Storm Chasing on Saturn with Cassini [viz. cf.] - "The sun is slowly rising over Saturn's north pole, exposing an immense six-sided hurricane. The storm, big enough to swallow four Earths, was first spotted by the Voyager missions in the early 1980s. [Cassini] will be passing directly over the north pole with its cameras pointing down later this month." (previously 1,2)
posted by kliuless at 7:11 AM PST - 9 comments

Amway journalism

In their long and seemingly hopeless search for answers, journalists have internalized the abusive rhetoric of the “disruption” brigade. Jarvis tells beleaguered journalists that they themselves, the lowly content-serfs—not short-sighted newspaper proprietors, not the Wall Street backers of corporate media conglomerates, not the sociopathic unchecked tech monopolies, not hostile politicians and prosecutors—are to blame for their sudden loss of livelihood.

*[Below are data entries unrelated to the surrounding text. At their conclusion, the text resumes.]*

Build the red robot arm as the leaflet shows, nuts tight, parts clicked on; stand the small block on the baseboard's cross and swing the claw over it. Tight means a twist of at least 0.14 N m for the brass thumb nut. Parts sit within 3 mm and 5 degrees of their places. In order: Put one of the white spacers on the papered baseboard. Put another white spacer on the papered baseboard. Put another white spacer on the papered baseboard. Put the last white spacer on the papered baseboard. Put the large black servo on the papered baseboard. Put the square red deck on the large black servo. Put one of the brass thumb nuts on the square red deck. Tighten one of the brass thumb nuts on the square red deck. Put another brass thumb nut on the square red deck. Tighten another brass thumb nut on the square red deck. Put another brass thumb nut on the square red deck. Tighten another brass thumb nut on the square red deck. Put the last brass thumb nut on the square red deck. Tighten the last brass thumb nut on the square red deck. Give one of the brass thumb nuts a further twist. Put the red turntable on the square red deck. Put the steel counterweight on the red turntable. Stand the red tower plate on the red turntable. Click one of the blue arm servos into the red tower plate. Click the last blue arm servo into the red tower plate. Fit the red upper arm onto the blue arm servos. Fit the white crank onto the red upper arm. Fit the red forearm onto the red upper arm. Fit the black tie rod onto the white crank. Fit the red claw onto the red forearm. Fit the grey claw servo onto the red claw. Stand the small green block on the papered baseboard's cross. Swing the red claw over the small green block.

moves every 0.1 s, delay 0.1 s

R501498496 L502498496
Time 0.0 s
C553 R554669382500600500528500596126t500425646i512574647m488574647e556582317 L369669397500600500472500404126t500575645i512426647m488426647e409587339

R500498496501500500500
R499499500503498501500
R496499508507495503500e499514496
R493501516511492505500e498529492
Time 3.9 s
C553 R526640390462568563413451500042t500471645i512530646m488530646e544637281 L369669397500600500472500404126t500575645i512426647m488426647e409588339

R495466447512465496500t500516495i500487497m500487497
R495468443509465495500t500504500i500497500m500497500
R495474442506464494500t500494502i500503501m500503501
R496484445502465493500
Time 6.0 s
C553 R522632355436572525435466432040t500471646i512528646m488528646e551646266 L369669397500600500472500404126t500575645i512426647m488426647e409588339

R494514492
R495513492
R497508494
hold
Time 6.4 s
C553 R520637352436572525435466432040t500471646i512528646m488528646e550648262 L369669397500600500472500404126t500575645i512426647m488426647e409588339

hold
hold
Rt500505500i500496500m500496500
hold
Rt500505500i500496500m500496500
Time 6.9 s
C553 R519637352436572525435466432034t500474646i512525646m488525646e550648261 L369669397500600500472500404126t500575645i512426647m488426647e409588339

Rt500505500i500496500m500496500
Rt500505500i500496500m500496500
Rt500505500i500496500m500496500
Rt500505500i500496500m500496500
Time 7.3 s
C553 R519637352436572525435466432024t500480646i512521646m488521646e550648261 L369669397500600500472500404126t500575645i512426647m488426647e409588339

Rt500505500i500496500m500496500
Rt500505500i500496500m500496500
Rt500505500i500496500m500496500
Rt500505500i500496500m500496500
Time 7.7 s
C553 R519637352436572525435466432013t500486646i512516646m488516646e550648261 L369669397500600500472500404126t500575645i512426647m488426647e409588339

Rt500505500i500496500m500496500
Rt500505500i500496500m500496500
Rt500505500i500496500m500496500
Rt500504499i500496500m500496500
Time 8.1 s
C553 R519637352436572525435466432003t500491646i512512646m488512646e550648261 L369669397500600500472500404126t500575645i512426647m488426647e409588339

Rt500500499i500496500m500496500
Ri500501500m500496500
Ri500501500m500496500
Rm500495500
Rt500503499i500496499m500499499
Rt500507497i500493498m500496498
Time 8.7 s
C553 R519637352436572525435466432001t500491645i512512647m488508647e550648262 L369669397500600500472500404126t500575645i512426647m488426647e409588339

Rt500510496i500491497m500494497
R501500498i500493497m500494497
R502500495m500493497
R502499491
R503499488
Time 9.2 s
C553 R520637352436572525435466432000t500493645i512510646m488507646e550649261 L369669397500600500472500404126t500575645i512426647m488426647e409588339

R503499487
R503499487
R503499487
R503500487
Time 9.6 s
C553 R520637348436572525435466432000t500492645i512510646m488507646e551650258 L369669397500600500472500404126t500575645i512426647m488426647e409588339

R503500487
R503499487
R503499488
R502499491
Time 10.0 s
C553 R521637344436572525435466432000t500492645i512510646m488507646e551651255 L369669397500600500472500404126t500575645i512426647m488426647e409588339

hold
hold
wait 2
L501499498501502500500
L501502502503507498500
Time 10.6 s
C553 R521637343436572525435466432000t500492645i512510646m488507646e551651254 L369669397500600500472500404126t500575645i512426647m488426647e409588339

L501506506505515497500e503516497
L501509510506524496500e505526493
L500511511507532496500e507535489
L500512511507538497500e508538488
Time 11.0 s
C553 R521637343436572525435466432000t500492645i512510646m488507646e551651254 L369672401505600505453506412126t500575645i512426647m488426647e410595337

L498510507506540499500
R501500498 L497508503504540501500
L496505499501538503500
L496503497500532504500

Don’t blame remorseless corporate Vikings like Craig Newmark for killing the news business. Blame old-school reporters like Dana Priest for failing to cultivate their Facebook fanbases.
The Baffler puts the boot into cyberjournalist hustler Jeff Jarvis.
posted by MartinWisse at 3:48 AM PST - 42 comments

Fully on the fence bro

New Zealand's next general election is in September. With the 2011 turnout (74%) the third lowest in a century, political groups are working hard to increase youth enrolment, turnout on the day and political engagement in general. And they're not afraid of using cartoon sheep where necessary. Bonus: record levels of political billboard vandalism.
posted by superfish at 3:19 AM PST - 49 comments

A chassis in stasis

The closure of the Hindustan Motors factory in Uttarapara, West Bengal, is the end of an era in Indian history. The Ambassador is the perfect example of all that was wrong with Indian policy towards industrialization, manufacturing and business. Protectionism and the license raj created a seller's market where people waited years to buy a car. Until liberalization in the 1990s, the Amby hadn't known any real competition, and there was no pressure to either modernize or improve quality. None of this mattered, at least we had a car. And there wasn't any other quite like it in the world. RIP, motor gadi.